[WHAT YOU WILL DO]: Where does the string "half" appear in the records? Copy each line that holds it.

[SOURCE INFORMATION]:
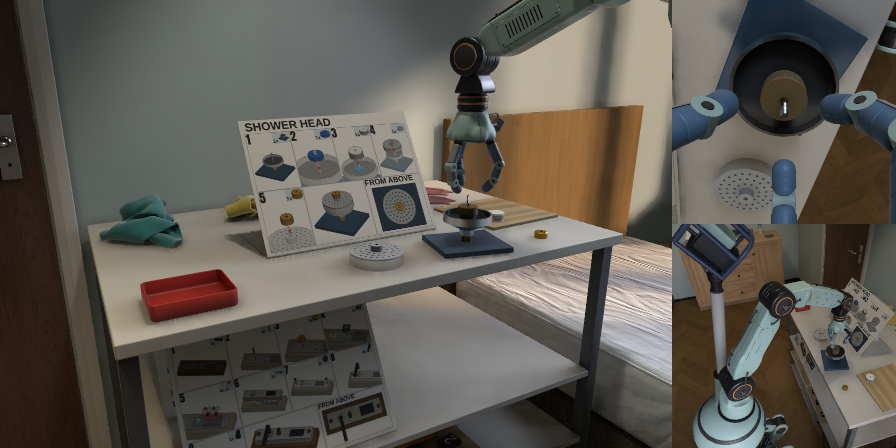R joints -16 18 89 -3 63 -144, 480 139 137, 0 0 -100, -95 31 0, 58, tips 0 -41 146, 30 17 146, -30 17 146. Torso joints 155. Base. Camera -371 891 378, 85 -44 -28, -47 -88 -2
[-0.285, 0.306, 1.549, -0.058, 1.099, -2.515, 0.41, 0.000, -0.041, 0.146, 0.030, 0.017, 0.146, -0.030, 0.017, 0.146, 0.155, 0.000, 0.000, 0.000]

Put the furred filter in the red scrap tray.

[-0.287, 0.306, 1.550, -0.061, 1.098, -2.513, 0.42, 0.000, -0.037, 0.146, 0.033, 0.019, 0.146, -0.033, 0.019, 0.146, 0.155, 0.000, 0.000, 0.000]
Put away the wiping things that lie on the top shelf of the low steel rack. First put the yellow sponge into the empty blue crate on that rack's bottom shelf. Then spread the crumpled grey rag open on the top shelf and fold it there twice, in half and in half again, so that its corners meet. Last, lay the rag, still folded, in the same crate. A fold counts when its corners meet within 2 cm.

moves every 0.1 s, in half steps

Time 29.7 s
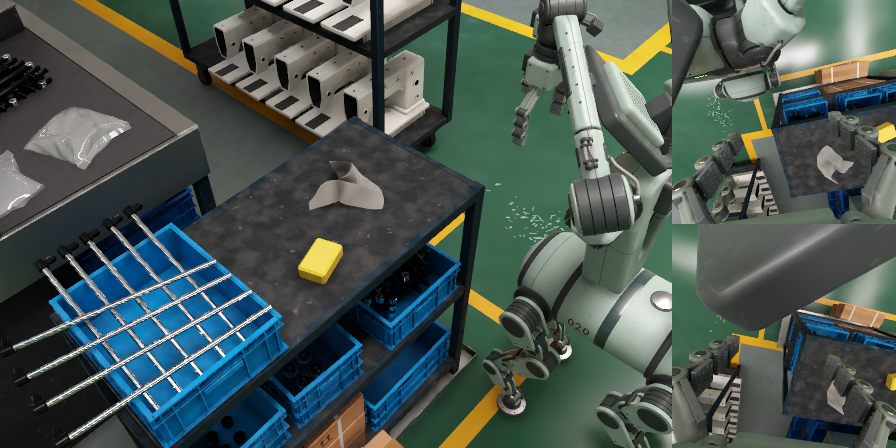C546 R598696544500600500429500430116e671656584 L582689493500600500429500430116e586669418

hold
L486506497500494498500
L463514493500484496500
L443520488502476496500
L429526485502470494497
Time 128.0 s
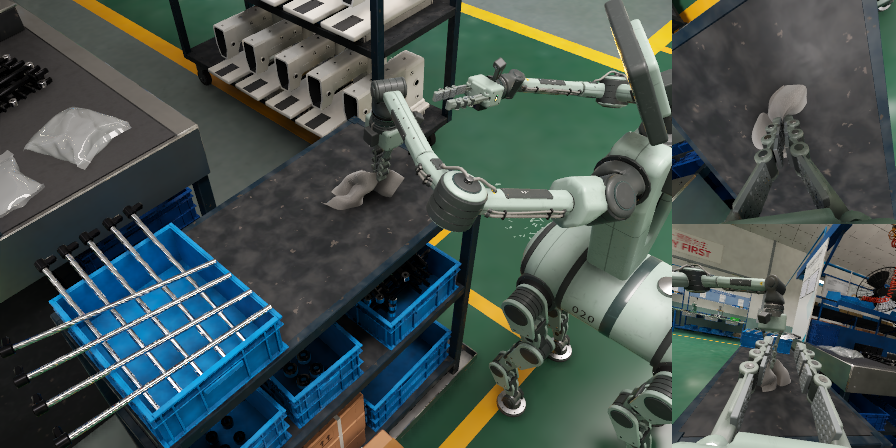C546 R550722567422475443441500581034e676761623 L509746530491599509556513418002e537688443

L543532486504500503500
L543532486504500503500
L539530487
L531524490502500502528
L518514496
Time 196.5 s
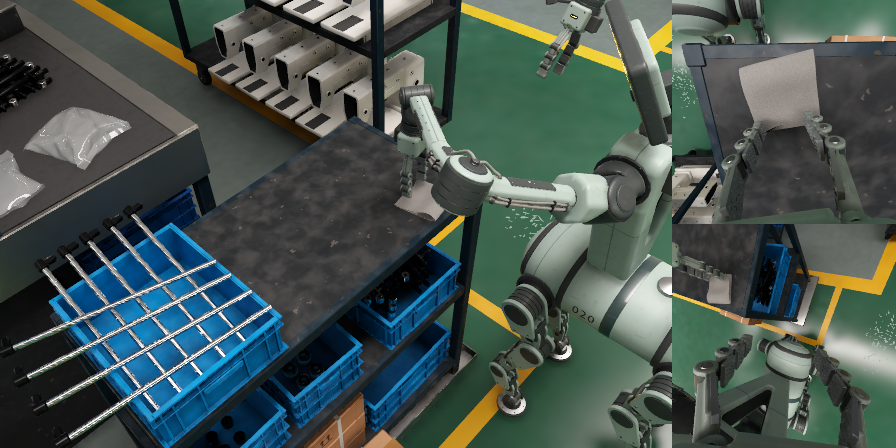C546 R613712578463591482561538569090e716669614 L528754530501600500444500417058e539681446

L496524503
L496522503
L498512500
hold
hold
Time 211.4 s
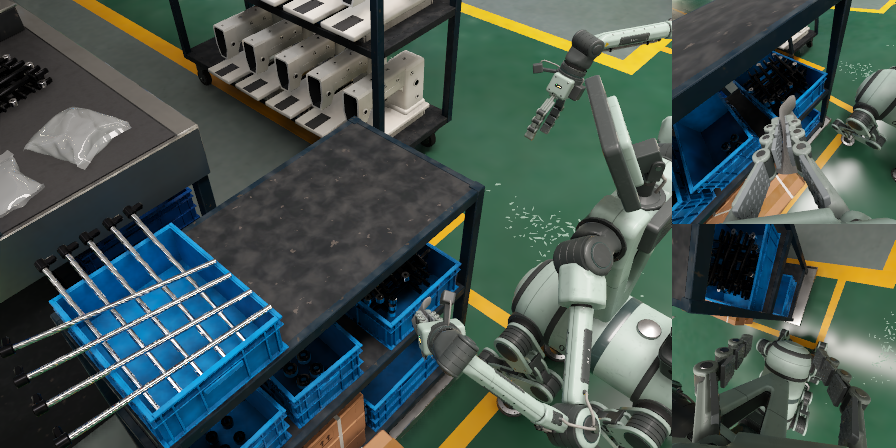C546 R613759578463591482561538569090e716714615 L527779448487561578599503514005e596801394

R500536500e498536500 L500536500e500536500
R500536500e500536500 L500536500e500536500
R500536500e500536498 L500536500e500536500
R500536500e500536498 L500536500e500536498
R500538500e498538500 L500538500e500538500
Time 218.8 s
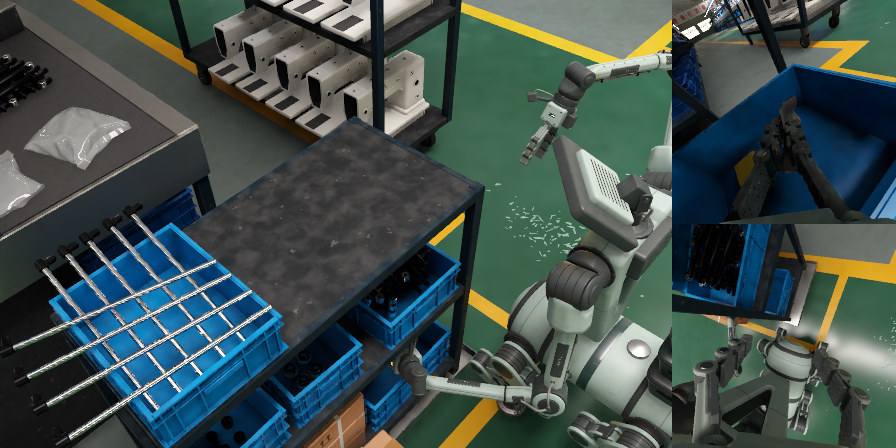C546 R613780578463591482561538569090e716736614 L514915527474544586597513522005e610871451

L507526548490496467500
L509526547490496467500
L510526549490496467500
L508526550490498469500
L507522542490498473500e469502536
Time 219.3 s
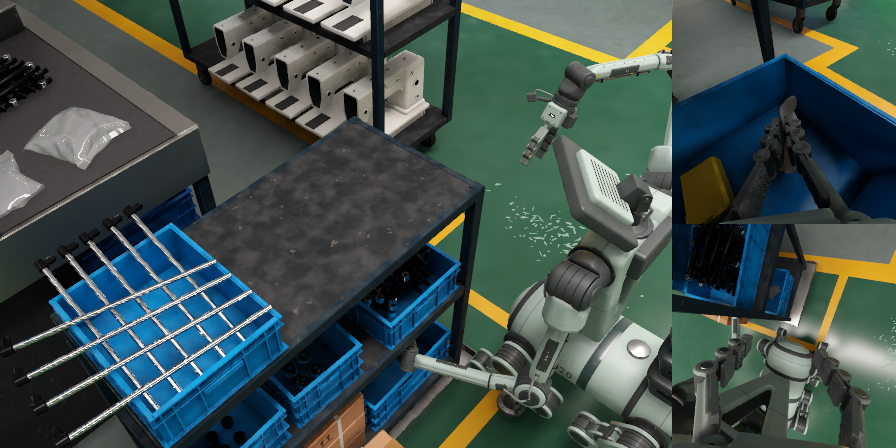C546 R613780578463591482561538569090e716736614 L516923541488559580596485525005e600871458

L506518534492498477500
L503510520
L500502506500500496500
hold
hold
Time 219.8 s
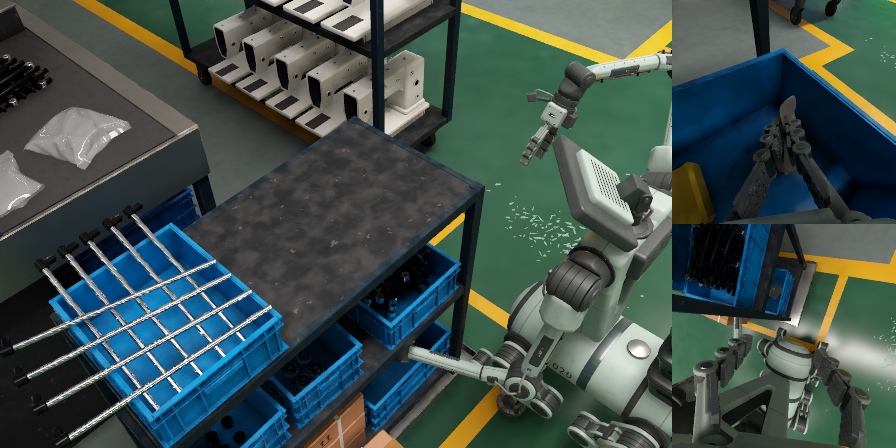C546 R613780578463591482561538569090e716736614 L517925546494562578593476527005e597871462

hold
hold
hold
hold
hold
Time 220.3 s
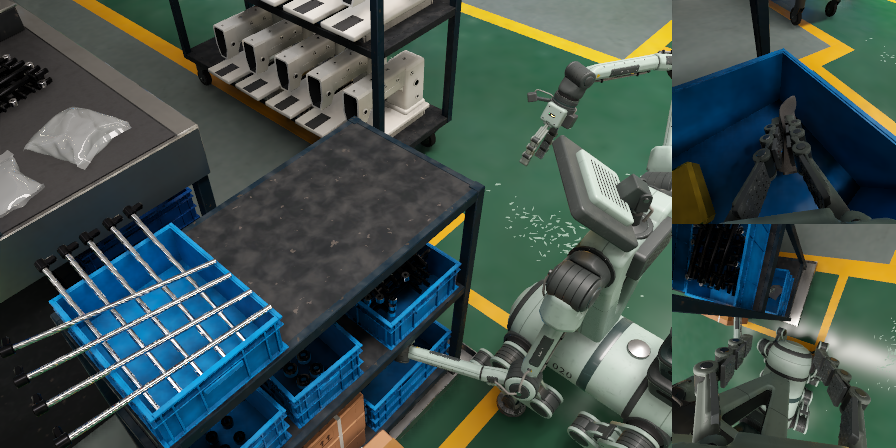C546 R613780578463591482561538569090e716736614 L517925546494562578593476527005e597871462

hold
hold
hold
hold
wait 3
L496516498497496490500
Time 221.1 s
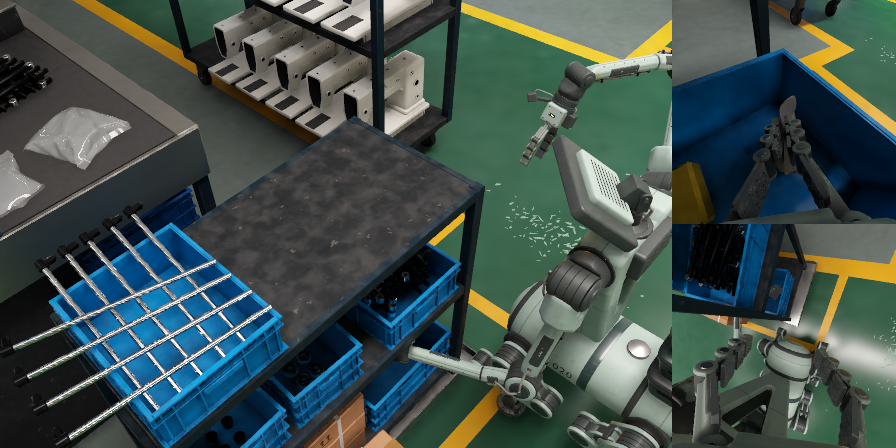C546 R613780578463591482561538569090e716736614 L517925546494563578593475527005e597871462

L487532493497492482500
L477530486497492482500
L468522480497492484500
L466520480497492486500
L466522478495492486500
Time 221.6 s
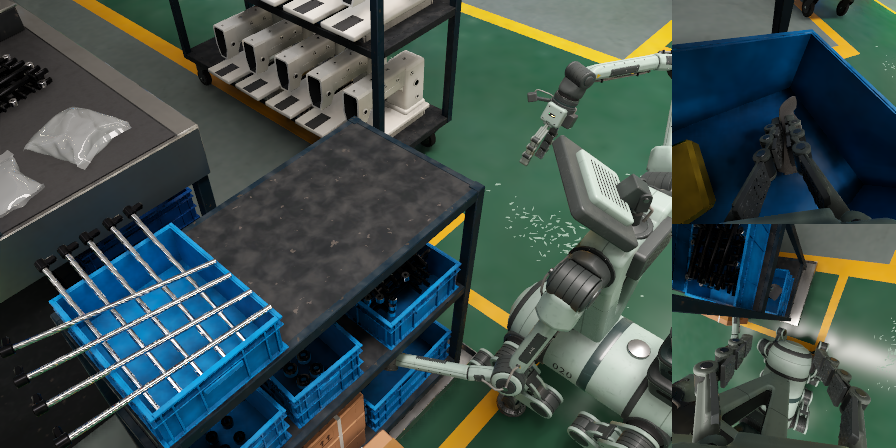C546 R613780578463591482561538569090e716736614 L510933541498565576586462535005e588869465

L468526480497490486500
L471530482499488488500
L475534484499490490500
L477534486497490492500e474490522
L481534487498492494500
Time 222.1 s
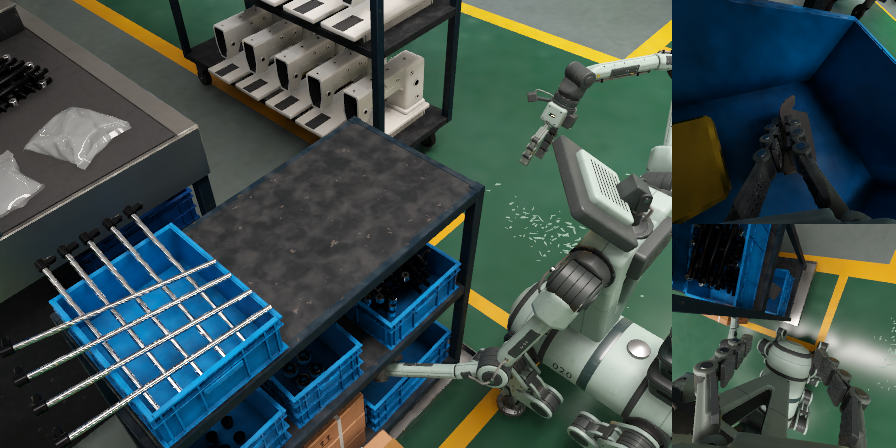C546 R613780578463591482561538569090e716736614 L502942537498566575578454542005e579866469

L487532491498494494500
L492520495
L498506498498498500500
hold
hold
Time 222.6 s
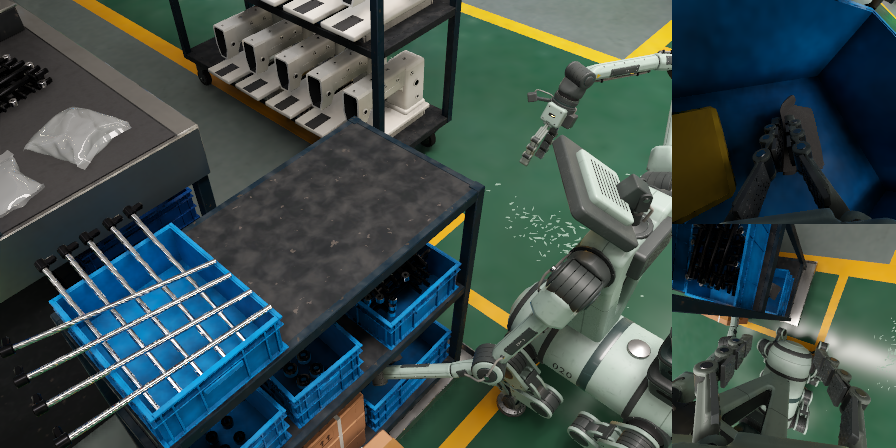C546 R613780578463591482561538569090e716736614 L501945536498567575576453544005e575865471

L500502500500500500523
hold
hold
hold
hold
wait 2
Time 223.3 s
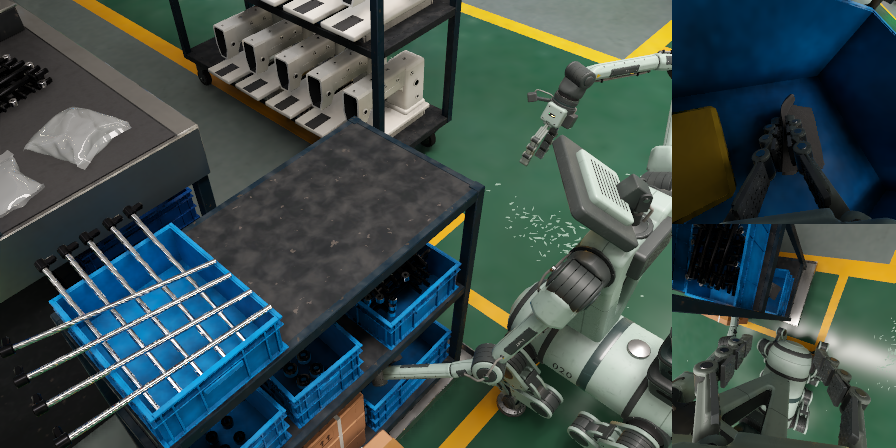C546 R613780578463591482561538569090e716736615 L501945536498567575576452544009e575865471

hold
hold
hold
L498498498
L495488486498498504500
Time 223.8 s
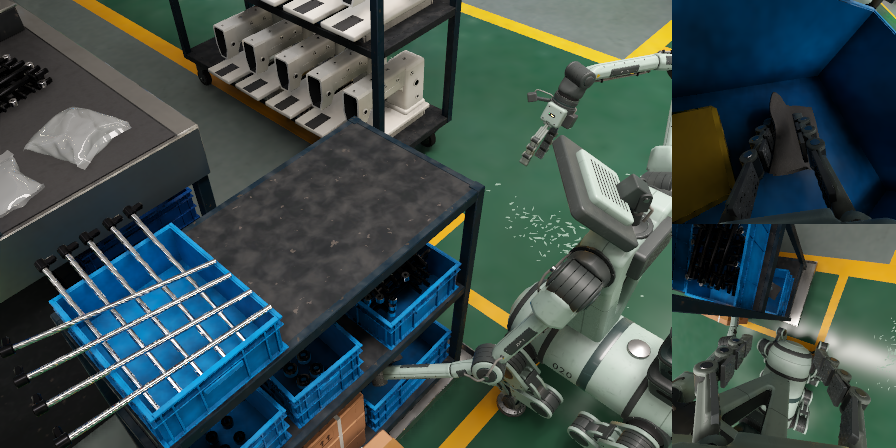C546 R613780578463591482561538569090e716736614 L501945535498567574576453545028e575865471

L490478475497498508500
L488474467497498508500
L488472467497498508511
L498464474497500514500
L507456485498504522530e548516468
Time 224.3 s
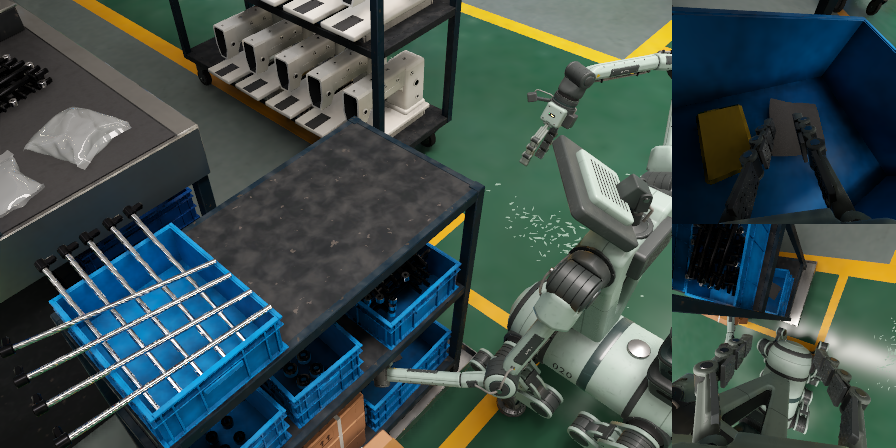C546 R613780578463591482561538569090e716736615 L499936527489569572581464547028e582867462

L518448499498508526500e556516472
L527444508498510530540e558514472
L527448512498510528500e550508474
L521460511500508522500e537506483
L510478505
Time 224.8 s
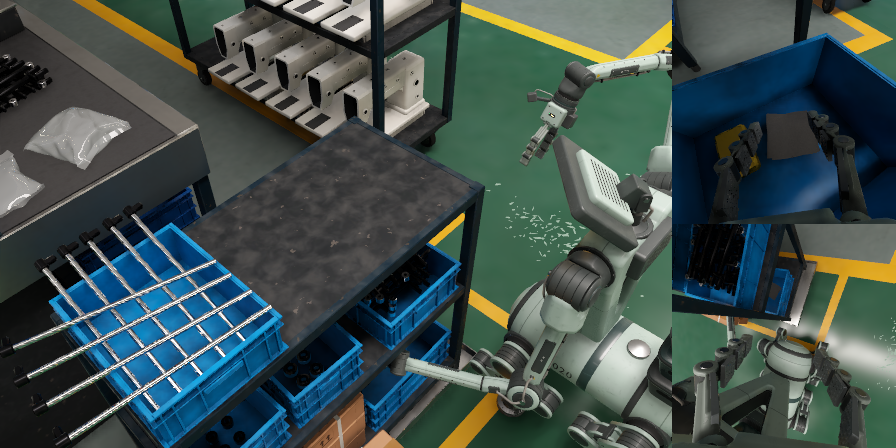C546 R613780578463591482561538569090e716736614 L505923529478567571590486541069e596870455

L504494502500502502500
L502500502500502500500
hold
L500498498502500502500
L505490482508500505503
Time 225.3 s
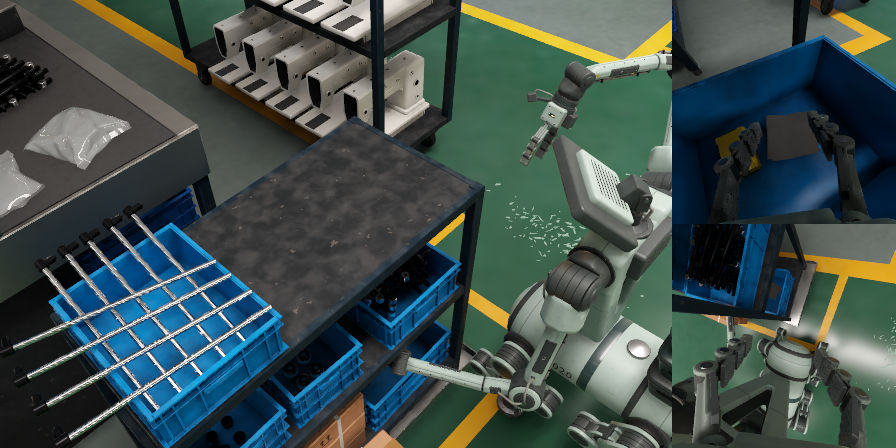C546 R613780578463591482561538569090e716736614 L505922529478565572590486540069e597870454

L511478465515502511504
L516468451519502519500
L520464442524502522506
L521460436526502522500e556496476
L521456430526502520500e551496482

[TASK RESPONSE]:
Put away the wiping things that lie on the top shelf of the low steel rack. First put the yellow sponge into the empty blue crate on that rack's bottom shelf. Then spread the crumpled grey rag open on the top shelf and fold it there twice, in half and in half again, so that its corners meet. Last, lay the rag, still folded, in the same crate. A fold counts when its corners meet within 2 cm.
moves every 0.1 s, in half steps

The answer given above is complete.